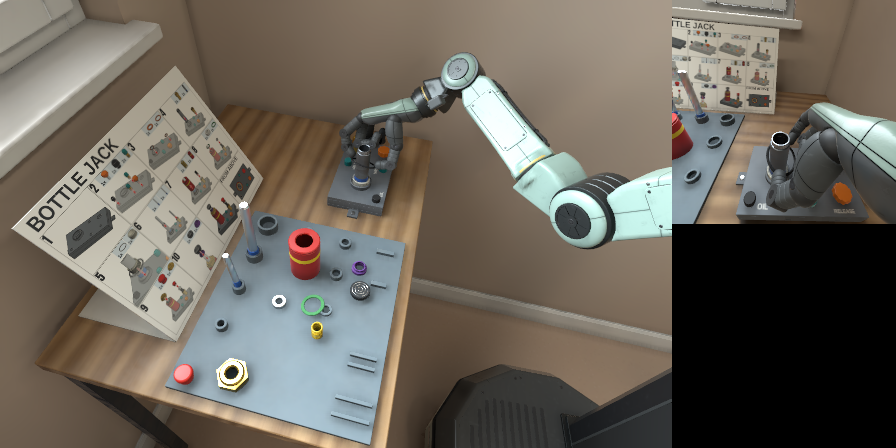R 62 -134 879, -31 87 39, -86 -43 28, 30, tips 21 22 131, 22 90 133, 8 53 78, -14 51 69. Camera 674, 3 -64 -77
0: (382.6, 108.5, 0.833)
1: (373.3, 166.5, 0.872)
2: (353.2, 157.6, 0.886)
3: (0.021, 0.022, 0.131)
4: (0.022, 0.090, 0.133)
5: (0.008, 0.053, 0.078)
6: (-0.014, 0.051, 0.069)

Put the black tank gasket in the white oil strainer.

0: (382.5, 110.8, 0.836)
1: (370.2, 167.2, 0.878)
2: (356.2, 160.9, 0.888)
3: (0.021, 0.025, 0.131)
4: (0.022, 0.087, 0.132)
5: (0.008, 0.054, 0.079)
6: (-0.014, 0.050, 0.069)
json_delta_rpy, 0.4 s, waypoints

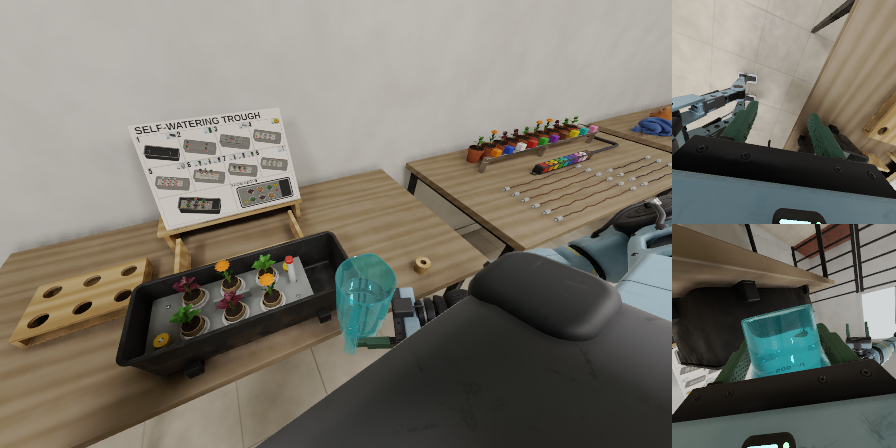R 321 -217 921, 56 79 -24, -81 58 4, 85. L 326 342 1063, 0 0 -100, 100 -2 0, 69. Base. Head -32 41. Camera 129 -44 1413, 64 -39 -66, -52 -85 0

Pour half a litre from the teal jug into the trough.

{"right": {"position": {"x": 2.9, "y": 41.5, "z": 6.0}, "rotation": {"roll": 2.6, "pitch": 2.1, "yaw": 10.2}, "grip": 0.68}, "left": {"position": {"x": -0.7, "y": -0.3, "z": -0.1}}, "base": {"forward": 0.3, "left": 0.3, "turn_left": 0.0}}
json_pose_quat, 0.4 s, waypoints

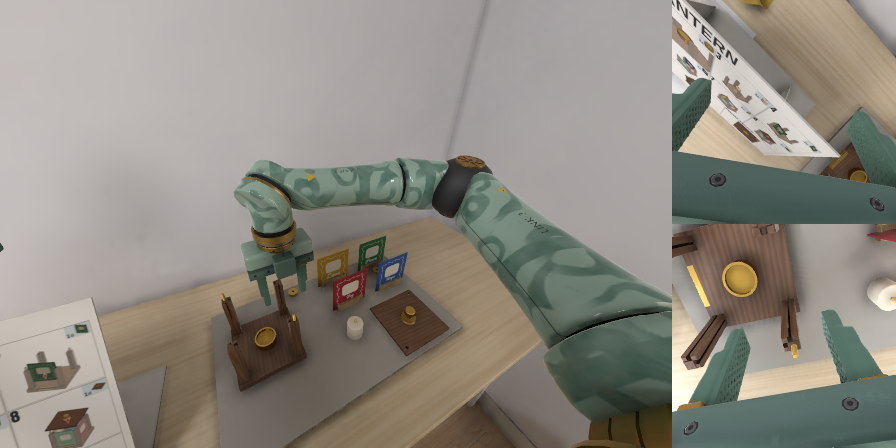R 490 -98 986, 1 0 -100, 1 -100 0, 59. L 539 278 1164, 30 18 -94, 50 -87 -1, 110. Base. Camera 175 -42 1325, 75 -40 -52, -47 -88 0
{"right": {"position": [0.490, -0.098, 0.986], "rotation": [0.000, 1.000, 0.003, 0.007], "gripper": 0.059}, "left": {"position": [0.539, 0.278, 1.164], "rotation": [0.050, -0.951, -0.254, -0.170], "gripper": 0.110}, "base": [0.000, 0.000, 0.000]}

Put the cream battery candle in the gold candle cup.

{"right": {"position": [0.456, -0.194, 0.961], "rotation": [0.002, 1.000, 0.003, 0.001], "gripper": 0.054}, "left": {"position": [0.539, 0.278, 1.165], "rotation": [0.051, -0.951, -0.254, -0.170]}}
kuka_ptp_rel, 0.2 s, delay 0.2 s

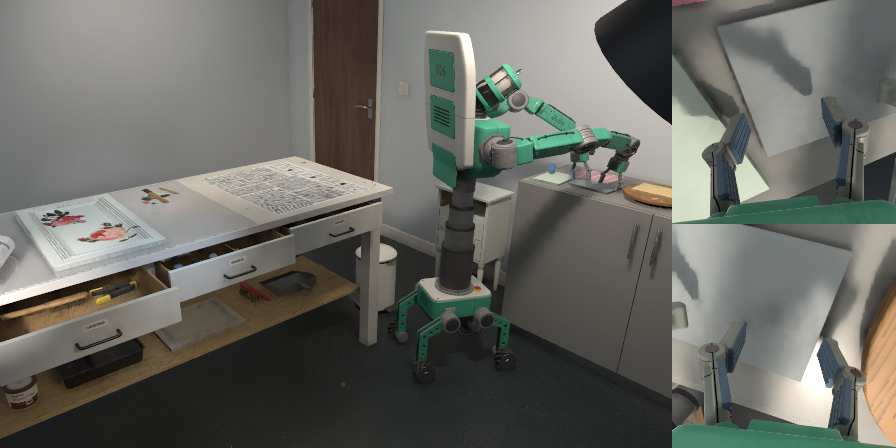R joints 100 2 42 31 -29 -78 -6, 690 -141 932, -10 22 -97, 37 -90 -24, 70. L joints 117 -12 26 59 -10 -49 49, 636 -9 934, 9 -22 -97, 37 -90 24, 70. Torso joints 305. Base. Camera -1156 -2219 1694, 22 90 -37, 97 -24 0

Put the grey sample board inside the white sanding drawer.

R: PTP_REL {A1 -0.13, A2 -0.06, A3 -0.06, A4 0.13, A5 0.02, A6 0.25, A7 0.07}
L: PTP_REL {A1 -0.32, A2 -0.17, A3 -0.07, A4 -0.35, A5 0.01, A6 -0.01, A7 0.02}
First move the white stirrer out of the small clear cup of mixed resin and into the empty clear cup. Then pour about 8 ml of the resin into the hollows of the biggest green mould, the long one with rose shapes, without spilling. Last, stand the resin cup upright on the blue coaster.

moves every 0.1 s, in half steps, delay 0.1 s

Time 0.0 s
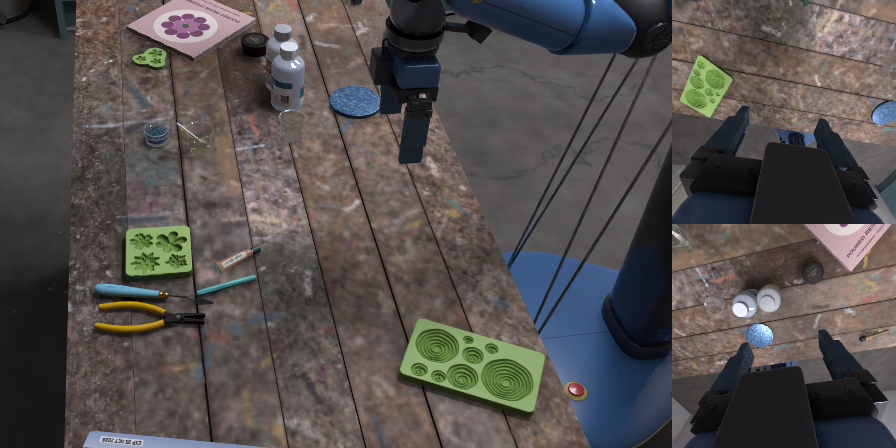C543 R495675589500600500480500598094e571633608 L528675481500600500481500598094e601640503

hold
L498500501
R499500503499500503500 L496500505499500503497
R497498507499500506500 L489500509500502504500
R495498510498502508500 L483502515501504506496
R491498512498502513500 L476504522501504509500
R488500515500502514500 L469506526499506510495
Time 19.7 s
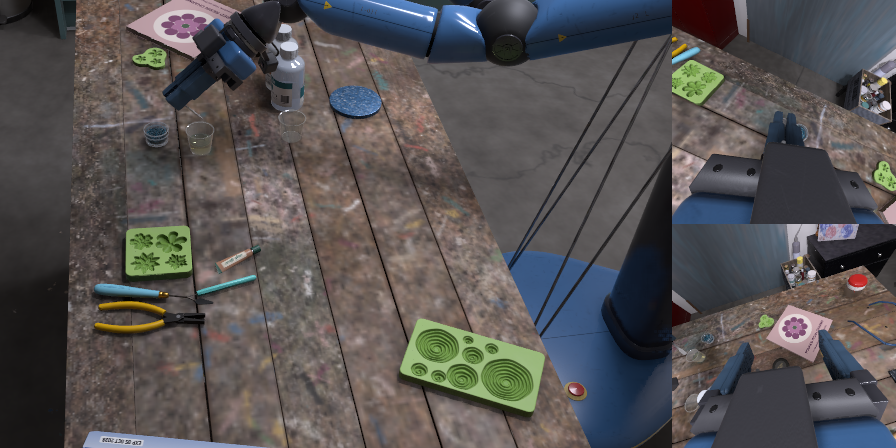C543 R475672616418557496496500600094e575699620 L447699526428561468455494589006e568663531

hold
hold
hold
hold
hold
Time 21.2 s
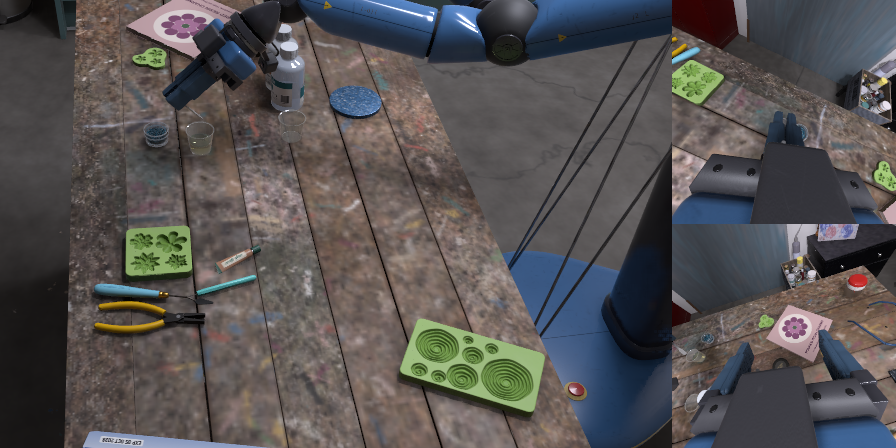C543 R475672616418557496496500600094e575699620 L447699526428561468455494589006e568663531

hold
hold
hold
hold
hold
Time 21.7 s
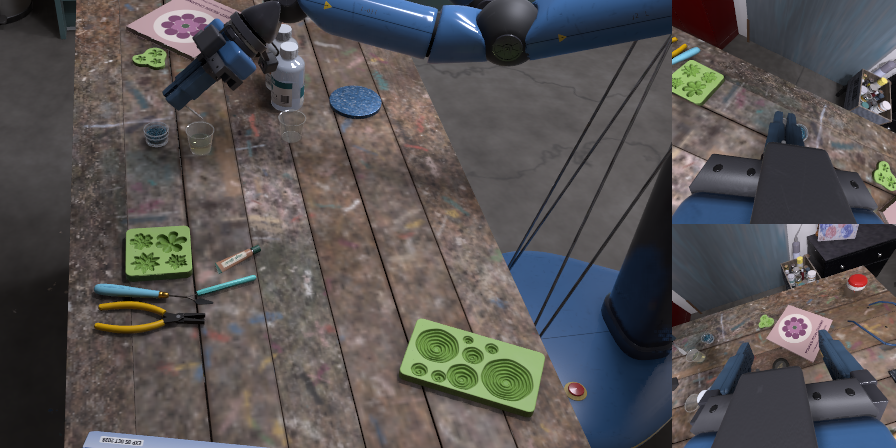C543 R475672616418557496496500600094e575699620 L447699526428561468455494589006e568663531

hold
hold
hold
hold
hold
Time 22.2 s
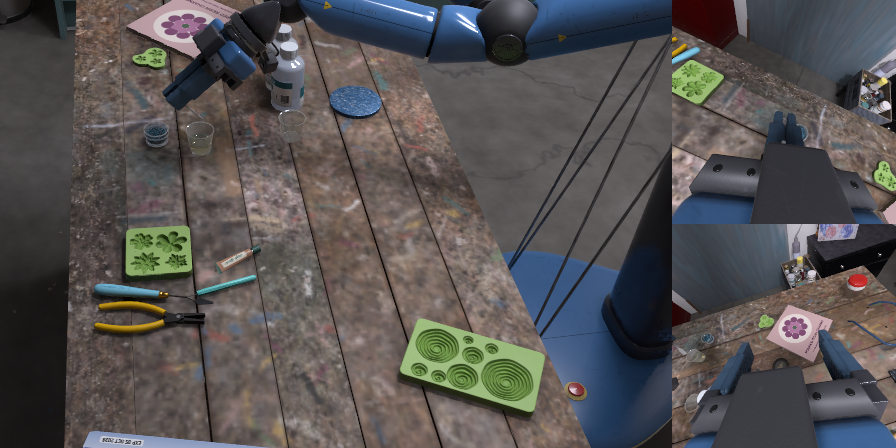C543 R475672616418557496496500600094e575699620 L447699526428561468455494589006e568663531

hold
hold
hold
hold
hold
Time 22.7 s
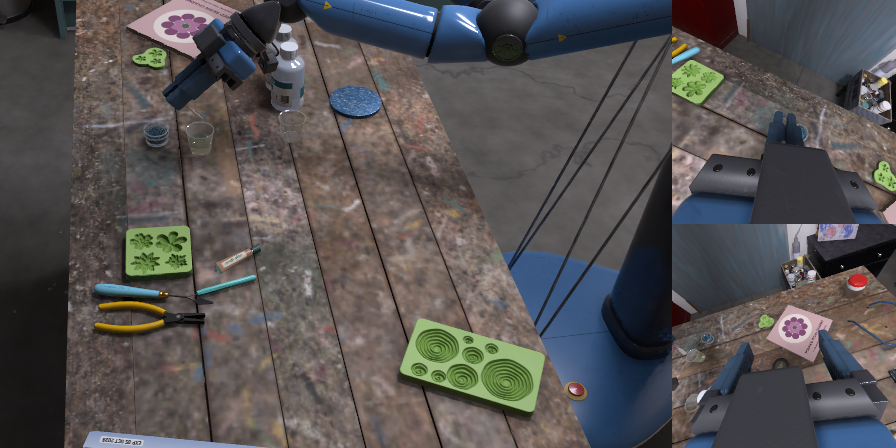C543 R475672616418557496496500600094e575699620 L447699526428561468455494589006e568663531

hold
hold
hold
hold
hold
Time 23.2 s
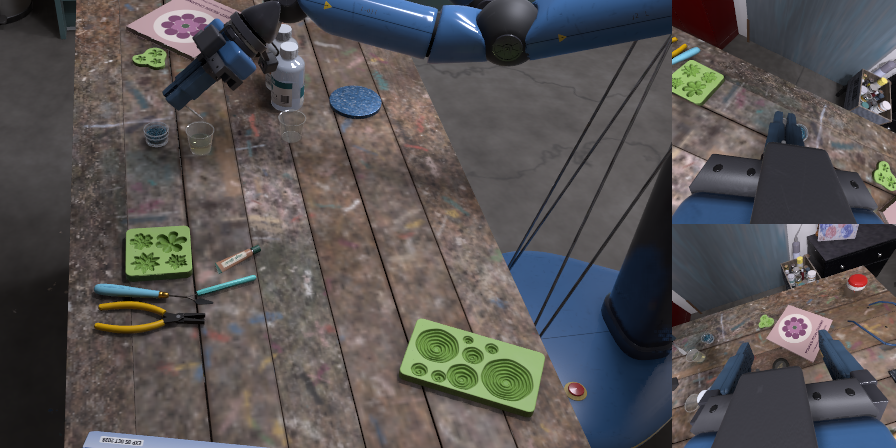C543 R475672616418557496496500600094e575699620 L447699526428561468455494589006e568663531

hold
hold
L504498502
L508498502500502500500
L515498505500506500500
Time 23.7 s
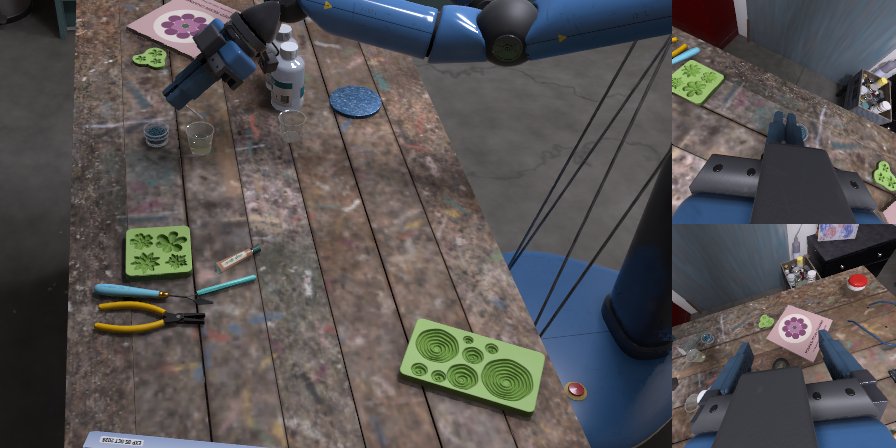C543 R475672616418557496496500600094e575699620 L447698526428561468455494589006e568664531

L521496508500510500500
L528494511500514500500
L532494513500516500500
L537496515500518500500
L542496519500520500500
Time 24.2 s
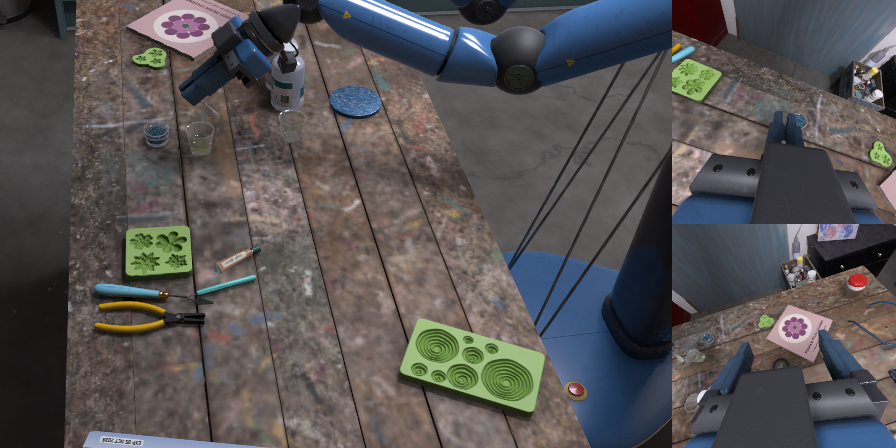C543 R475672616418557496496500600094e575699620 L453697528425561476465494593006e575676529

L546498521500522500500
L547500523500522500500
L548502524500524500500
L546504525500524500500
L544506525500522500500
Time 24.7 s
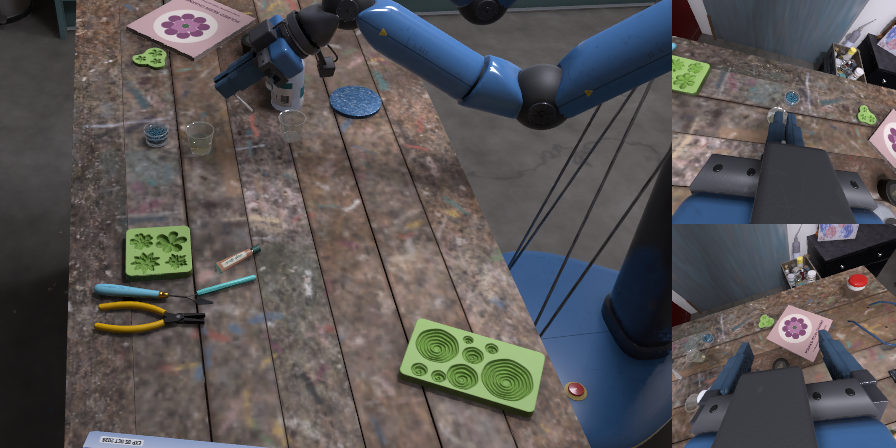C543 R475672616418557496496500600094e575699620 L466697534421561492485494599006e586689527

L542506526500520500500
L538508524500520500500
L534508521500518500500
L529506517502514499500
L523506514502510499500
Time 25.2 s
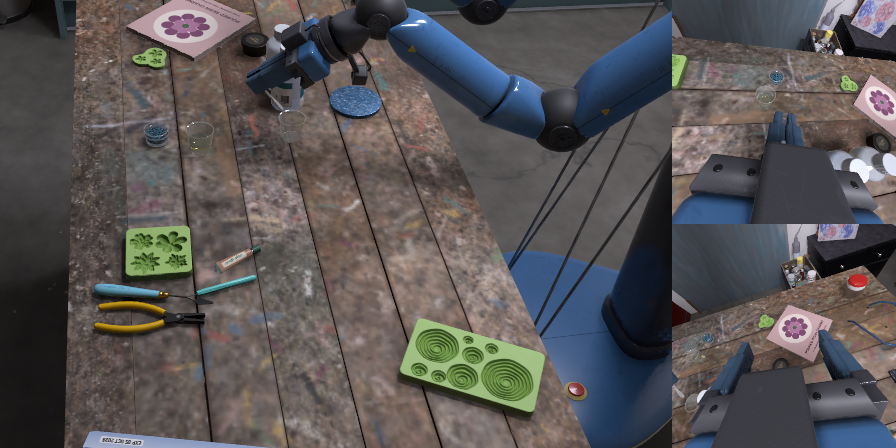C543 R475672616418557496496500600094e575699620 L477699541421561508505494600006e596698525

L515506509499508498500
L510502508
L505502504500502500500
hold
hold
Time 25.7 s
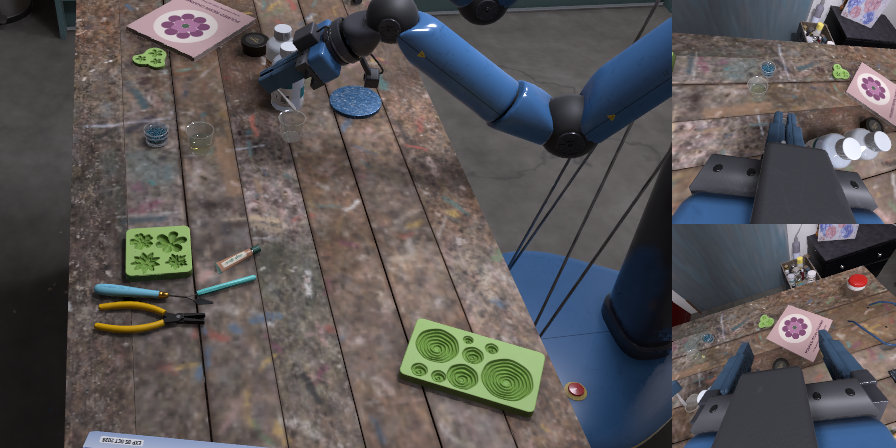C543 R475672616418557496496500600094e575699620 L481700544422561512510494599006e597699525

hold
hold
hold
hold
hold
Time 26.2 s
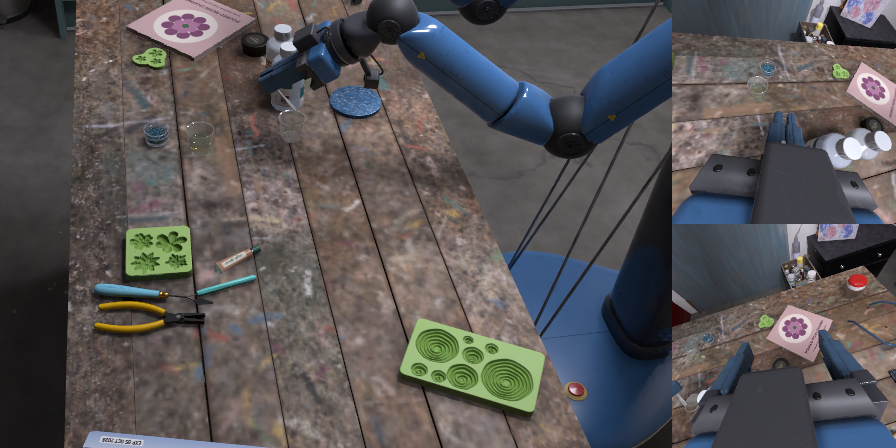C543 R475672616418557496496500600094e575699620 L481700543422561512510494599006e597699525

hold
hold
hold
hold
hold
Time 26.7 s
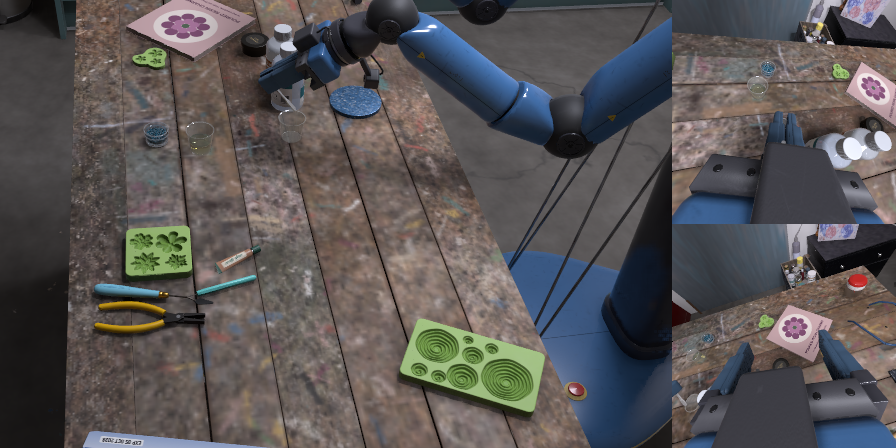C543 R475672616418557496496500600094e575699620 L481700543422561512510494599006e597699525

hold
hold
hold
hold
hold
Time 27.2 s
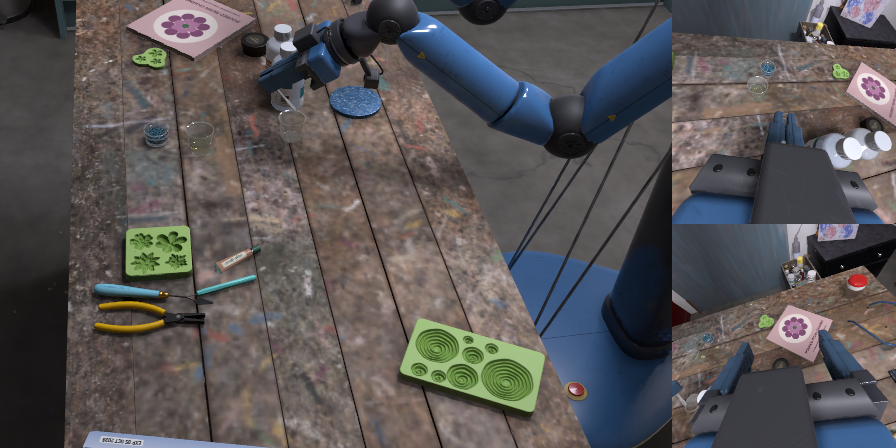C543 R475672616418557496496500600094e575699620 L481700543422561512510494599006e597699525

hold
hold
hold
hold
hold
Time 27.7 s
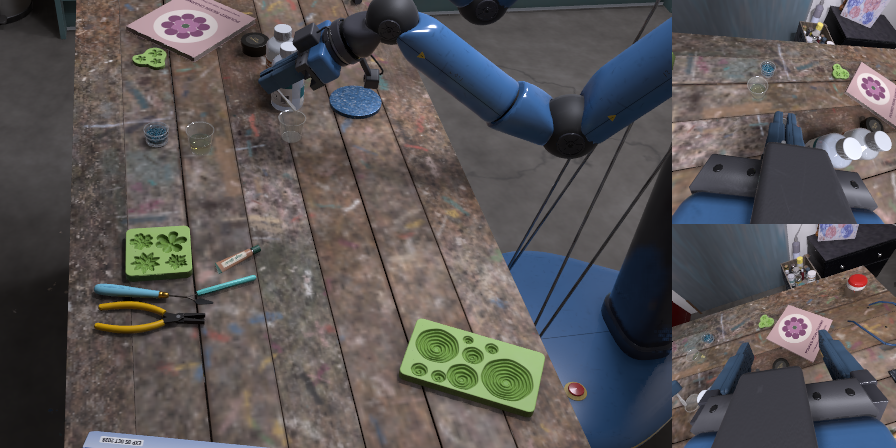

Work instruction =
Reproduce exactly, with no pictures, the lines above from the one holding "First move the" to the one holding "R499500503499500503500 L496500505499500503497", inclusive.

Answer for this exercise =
First move the white stirrer out of the small clear cup of mixed resin and into the empty clear cup. Then pour about 8 ml of the resin into the hollows of the biggest green mould, the long one with rose shapes, without spilling. Last, stand the resin cup upright on the blue coaster.

moves every 0.1 s, in half steps, delay 0.1 s

Time 0.0 s
C543 R495675589500600500480500598094e571633608 L528675481500600500481500598094e601640503

hold
L498500501
R499500503499500503500 L496500505499500503497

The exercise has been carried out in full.